= Flag of Santander Department =

New flag of the Department of Santander, modified in 2019

The flag of the Department of Santander is one of the symbols that identifies the Colombian Department of Santander.

==History==
As the Sovereign State of Santander, the flag was the Colombian flag with the Colombian coat of arms in the center, with a red banner encircling the coat of arms that read "ESTADO SOBERANO DE SANTANDER" (es: Sovereign State of Santander).

When the states were dissolved and the Department of Santander was formed the symbols were obsolete and needed to change.

===Modifications===
In 1972, the Governor of Santander officially adopted the new flag of Santander by means of Decree No. 579 of 1972.

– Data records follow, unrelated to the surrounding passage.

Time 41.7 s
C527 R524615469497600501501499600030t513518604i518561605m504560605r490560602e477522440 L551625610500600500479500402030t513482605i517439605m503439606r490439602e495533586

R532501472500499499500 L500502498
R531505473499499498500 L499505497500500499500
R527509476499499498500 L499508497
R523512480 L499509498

This flag served as the departmental flag until 2006 when it was modified by means of Decree No. 254 of 2006. The new flag would have eight stars instead of six, as in 2005, the Departmental Congress had modified the number of provinces from six to eight, and because the stars in the flag represented the provinces, the flag needed to be changed to represent its original meaning.
Flag of the Federal State of Santander (1857-1863)
Flag of the Sovereign State of Santander (1863-1886)
Flag of Santander (1972-2004)
Flag of Santander (2004-2007)
Flag of Santander (2008-2019)

==Description==
The flag of Santander has a complicated design; it is a fimbriated horizontal bicolour triband, with a red stripe in the hoist that has eight stars.

Article 2 of Decree No. 579 of 1972 states that the flag of Santander would be a vert rectangle with two thirds the width in relation with its length, surmounted by a stripe of gules in the hoist, with a vertical line of six stars in argent. The field would be cut in the middle by a stripe of or of a quarter in width in respect to the flag, on top of this would be in the middle another horizontal stripe in sable, a third of the size of the previous stripe.

Due to the latest modifications, the stars would be eight, instead of six.

==Meanings==
- The red hoist symbolizes the nobility and the vertical bravery of the Santanderian race.
- The argent stars represent the eight provincial nuclei that form part of the department: Soto Norte, Vélez, García Rovira, Guanentá, Comuneros, Mares, Metropolis and Carare Opon.
- The vert denotes loyalty, hope and the certainty with which the citizens of the department have worked its land and improved its industry with great effort.
- The or and sable stripes, symbolize the natural resources of the land that have been exploited since the times of the colony, these are gold, coal and petroleum.